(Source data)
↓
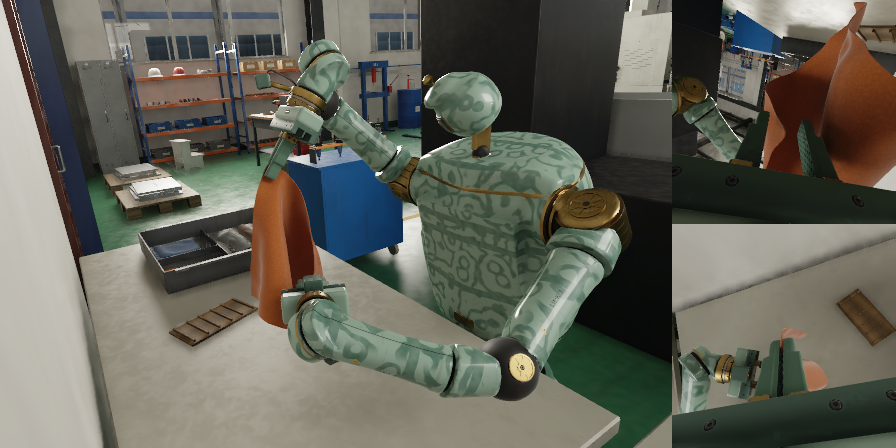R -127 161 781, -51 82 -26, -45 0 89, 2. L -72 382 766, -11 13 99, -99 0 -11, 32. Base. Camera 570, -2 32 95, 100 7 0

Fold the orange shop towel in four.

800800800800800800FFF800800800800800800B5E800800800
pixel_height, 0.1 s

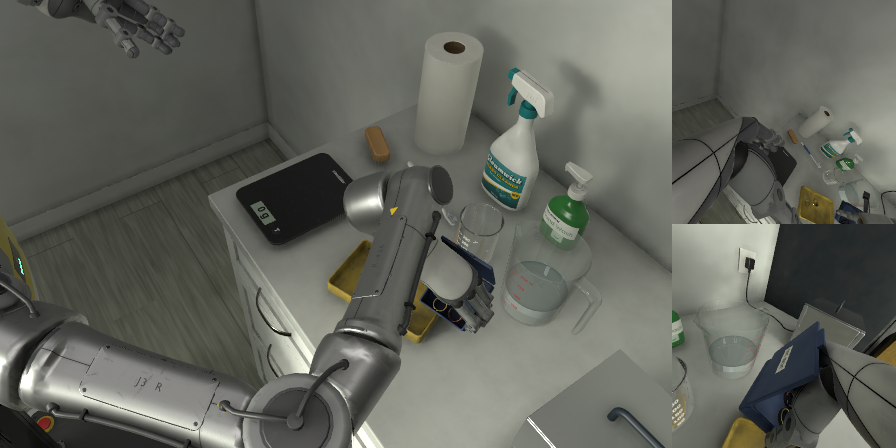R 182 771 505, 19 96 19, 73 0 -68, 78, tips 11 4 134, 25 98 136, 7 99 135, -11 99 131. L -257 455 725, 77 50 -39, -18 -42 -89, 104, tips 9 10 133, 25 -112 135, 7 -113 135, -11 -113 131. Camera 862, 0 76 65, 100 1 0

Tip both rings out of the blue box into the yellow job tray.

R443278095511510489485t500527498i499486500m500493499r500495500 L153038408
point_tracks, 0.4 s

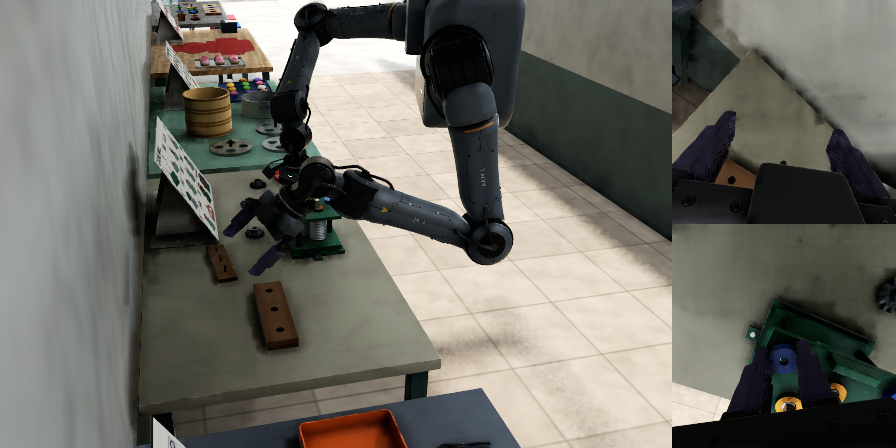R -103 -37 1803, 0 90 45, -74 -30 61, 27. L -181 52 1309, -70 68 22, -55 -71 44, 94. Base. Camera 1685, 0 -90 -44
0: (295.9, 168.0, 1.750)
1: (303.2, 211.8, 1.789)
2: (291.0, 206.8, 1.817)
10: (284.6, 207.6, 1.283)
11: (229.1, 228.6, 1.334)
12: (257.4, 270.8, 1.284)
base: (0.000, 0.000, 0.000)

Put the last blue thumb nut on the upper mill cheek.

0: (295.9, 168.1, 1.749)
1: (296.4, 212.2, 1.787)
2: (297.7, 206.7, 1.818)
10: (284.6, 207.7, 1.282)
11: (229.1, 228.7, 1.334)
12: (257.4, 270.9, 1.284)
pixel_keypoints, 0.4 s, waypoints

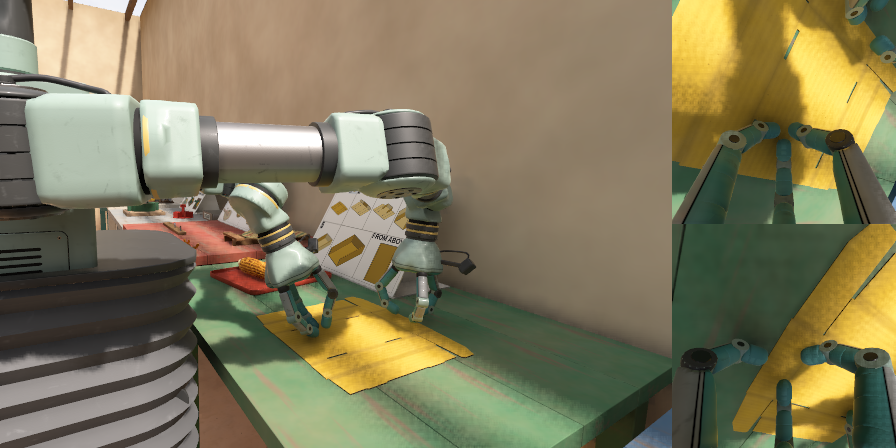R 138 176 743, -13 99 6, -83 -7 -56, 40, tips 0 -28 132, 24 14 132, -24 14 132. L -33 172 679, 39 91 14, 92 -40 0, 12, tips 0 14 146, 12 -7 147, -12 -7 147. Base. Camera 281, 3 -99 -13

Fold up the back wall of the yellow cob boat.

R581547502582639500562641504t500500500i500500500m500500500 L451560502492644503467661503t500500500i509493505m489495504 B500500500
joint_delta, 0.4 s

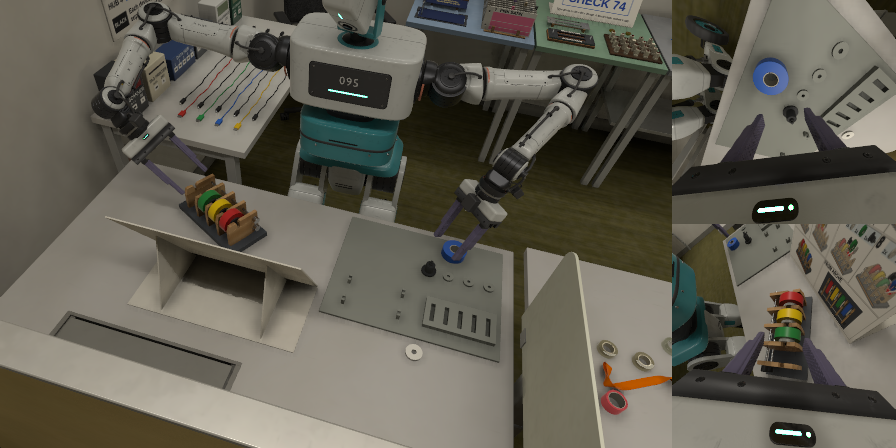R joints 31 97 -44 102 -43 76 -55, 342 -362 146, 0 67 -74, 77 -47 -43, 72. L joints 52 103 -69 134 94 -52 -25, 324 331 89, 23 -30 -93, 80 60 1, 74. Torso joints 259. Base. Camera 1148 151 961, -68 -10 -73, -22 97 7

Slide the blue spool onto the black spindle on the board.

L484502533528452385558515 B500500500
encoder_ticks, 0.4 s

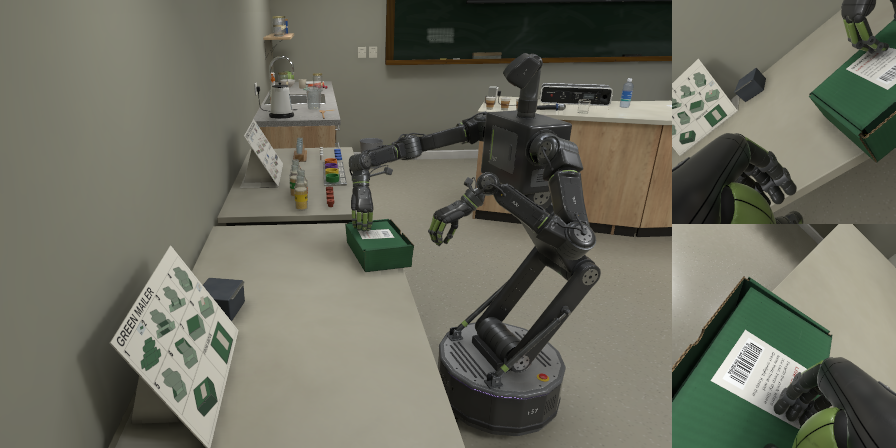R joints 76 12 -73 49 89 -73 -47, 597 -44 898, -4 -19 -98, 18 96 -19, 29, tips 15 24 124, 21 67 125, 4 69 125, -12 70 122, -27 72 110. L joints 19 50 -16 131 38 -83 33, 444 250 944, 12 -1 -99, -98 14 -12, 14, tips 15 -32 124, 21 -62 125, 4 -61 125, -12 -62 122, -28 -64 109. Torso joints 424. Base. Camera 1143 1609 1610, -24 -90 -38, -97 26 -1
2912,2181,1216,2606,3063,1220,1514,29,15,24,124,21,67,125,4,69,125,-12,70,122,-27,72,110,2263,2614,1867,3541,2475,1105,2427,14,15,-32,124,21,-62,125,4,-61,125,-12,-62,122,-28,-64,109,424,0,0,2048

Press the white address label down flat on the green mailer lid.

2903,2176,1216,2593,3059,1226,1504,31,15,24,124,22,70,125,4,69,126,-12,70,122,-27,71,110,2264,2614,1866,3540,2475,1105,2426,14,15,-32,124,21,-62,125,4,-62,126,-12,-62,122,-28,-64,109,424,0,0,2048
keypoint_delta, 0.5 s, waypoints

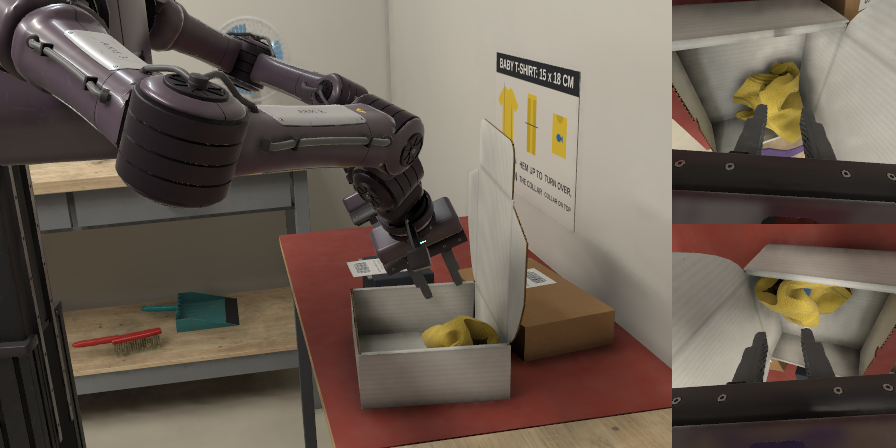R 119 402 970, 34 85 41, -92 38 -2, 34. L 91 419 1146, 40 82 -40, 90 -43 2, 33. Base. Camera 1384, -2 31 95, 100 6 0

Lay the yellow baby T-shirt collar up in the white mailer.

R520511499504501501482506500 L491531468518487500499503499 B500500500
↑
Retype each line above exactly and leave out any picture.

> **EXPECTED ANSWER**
R -127 161 781, -51 82 -26, -45 0 89, 2. L -72 382 766, -11 13 99, -99 0 -11, 32. Base. Camera 570, -2 32 95, 100 7 0

Fold the orange shop towel in four.

800800800800800800FFF800800800800800800B5E800800800
pixel_height, 0.1 s

R 182 771 505, 19 96 19, 73 0 -68, 78, tips 11 4 134, 25 98 136, 7 99 135, -11 99 131. L -257 455 725, 77 50 -39, -18 -42 -89, 104, tips 9 10 133, 25 -112 135, 7 -113 135, -11 -113 131. Camera 862, 0 76 65, 100 1 0

Tip both rings out of the blue box into the yellow job tray.

R443278095511510489485t500527498i499486500m500493499r500495500 L153038408
point_tracks, 0.4 s

R -103 -37 1803, 0 90 45, -74 -30 61, 27. L -181 52 1309, -70 68 22, -55 -71 44, 94. Base. Camera 1685, 0 -90 -44
0: (295.9, 168.0, 1.750)
1: (303.2, 211.8, 1.789)
2: (291.0, 206.8, 1.817)
10: (284.6, 207.6, 1.283)
11: (229.1, 228.6, 1.334)
12: (257.4, 270.8, 1.284)
base: (0.000, 0.000, 0.000)

Put the last blue thumb nut on the upper mill cheek.

0: (295.9, 168.1, 1.749)
1: (296.4, 212.2, 1.787)
2: (297.7, 206.7, 1.818)
10: (284.6, 207.7, 1.282)
11: (229.1, 228.7, 1.334)
12: (257.4, 270.9, 1.284)
pixel_keypoints, 0.4 s, waypoints

R 138 176 743, -13 99 6, -83 -7 -56, 40, tips 0 -28 132, 24 14 132, -24 14 132. L -33 172 679, 39 91 14, 92 -40 0, 12, tips 0 14 146, 12 -7 147, -12 -7 147. Base. Camera 281, 3 -99 -13

Fold up the back wall of the yellow cob boat.

R581547502582639500562641504t500500500i500500500m500500500 L451560502492644503467661503t500500500i509493505m489495504 B500500500
joint_delta, 0.4 s

R joints 31 97 -44 102 -43 76 -55, 342 -362 146, 0 67 -74, 77 -47 -43, 72. L joints 52 103 -69 134 94 -52 -25, 324 331 89, 23 -30 -93, 80 60 1, 74. Torso joints 259. Base. Camera 1148 151 961, -68 -10 -73, -22 97 7

Slide the blue spool onto the black spindle on the board.

L484502533528452385558515 B500500500
encoder_ticks, 0.4 s

R joints 76 12 -73 49 89 -73 -47, 597 -44 898, -4 -19 -98, 18 96 -19, 29, tips 15 24 124, 21 67 125, 4 69 125, -12 70 122, -27 72 110. L joints 19 50 -16 131 38 -83 33, 444 250 944, 12 -1 -99, -98 14 -12, 14, tips 15 -32 124, 21 -62 125, 4 -61 125, -12 -62 122, -28 -64 109. Torso joints 424. Base. Camera 1143 1609 1610, -24 -90 -38, -97 26 -1
2912,2181,1216,2606,3063,1220,1514,29,15,24,124,21,67,125,4,69,125,-12,70,122,-27,72,110,2263,2614,1867,3541,2475,1105,2427,14,15,-32,124,21,-62,125,4,-61,125,-12,-62,122,-28,-64,109,424,0,0,2048

Press the white address label down flat on the green mailer lid.

2903,2176,1216,2593,3059,1226,1504,31,15,24,124,22,70,125,4,69,126,-12,70,122,-27,71,110,2264,2614,1866,3540,2475,1105,2426,14,15,-32,124,21,-62,125,4,-62,126,-12,-62,122,-28,-64,109,424,0,0,2048
keypoint_delta, 0.5 s, waypoints

R 119 402 970, 34 85 41, -92 38 -2, 34. L 91 419 1146, 40 82 -40, 90 -43 2, 33. Base. Camera 1384, -2 31 95, 100 6 0

Lay the yellow baby T-shirt collar up in the white mailer.

R520511499504501501482506500 L491531468518487500499503499 B500500500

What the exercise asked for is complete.